With all of that said, the first half was spectacular. Beyond what I quoted, the allusions and sound patterns bounced off each other in the way they do with your very best verses. You juxtapose thoughts in a way that brings them all more meaning when you’re on your game, and the first half was top-flight writing, as good as anything else in this round. The tie-in to the topic was also very well done. Had the verse been more consistent, it would have been very difficult to beat.
Frank: I thought you nailed this story. You painted the character evocatively, set the scene, gave us a moment of happiness before a tragic finale. You did it all in your highly distinct style. There’s not a ton more to say about the execution. I read it three times, but I could have read it once because it was easy to follow and immediately rewarding.
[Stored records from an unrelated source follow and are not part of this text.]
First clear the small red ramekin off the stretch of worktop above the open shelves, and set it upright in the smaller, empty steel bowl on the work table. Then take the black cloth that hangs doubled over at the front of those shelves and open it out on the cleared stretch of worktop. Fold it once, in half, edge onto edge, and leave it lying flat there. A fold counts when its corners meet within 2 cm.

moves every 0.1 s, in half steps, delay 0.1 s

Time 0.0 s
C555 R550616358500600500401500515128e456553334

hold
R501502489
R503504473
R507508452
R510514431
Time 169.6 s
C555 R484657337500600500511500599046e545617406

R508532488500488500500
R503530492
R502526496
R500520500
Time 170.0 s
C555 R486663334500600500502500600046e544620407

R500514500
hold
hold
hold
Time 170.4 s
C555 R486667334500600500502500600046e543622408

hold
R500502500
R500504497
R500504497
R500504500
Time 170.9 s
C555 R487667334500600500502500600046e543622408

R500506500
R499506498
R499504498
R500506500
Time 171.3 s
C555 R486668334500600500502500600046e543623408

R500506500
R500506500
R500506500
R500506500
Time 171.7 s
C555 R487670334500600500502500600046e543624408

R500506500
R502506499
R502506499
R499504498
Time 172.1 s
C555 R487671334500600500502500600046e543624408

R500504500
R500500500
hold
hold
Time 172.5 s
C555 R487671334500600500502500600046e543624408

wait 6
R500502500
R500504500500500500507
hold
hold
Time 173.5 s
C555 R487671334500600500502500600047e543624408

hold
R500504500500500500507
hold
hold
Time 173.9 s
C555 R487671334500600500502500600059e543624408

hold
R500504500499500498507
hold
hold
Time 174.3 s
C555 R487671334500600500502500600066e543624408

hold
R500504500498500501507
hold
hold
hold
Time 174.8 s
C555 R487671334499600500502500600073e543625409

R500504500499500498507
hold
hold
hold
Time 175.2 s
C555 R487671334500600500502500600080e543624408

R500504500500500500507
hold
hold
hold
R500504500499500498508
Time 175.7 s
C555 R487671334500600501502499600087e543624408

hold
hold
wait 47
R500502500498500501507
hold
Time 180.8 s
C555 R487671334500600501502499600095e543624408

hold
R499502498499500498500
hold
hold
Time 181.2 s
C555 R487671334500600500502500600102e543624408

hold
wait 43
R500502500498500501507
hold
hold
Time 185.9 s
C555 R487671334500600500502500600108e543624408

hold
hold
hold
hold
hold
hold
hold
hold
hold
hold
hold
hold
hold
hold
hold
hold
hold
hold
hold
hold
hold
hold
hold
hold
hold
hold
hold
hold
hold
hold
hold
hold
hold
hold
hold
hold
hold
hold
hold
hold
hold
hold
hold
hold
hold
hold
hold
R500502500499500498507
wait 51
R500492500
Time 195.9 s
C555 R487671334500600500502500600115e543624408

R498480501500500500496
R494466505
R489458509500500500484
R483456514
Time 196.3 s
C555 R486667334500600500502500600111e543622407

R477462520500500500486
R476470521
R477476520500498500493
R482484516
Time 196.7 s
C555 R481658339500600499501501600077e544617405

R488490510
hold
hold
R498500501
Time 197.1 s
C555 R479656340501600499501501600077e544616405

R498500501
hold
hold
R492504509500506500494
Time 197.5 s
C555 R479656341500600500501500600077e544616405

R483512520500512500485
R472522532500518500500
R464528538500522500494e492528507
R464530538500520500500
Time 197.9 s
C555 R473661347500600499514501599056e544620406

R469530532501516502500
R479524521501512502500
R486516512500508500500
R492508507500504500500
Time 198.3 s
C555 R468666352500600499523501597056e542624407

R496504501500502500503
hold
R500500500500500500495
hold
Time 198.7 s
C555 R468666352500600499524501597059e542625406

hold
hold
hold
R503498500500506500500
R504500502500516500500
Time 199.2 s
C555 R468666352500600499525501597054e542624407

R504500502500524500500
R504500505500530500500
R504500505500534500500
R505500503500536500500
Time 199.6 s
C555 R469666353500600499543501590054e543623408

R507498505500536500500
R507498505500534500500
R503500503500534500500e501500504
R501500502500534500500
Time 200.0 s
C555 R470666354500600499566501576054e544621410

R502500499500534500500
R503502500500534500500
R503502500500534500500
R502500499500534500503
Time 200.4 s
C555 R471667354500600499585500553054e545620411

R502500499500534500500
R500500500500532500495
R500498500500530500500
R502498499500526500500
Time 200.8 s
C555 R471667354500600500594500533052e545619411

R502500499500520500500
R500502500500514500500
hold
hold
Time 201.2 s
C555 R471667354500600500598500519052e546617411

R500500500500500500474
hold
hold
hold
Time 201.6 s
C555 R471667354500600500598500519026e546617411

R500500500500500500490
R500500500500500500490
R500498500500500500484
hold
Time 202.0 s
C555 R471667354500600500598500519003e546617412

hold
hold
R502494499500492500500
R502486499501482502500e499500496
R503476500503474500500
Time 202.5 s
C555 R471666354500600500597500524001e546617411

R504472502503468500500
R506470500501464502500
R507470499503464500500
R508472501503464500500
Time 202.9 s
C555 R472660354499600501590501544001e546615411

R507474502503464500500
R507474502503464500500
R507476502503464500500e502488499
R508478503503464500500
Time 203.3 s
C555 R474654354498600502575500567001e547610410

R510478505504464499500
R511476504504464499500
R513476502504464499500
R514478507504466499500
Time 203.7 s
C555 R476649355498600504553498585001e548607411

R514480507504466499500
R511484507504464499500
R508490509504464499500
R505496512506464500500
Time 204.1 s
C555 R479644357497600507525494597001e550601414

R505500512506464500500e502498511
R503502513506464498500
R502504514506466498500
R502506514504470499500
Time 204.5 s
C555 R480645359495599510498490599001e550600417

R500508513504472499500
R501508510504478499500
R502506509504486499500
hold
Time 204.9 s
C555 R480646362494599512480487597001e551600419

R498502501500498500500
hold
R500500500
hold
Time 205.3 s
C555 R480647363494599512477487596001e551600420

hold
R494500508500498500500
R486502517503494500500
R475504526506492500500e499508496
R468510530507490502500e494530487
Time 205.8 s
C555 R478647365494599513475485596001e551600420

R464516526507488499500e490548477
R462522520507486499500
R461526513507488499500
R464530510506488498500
What I particularly liked was the approach to the topic. In the past, I’ve often accused you of coming up with things you want to write about, then shoehorning them into a topic they don’t make sense with. That’s not the case here, thanks to the heart, the repetitive defense of Pokemón Go as good for getting inactive children some exercise they enjoy and especially the map. The map was the part that tied this whole piece together. You got too heavy-handed at the end to reinforce the topical note, but I didn’t mind that as it gave the story some purpose.
The negative side is that your writing was, as always, scattershot into a million directions. You force rhymes constantly, and that leaves multiple readings of your verses to be a bit tortured. When I’m looking for that deeper layer, those standout lines that someone like big baby will destroy lesser writers with, I rarely find them in your writing.
What saved you from that being a difference-maker here is the combination of your originality and the fact that big baby did not maintain focus and precision throughout his verse. From skimming the votes, there have not been many surprises as far as who voted for who, mostly because voters have strong stylistic preferences that tend to show. I like both of your styles a lot (even though I think both of you could use grammar lessons). Here, I think Frank executed his style better than big baby did.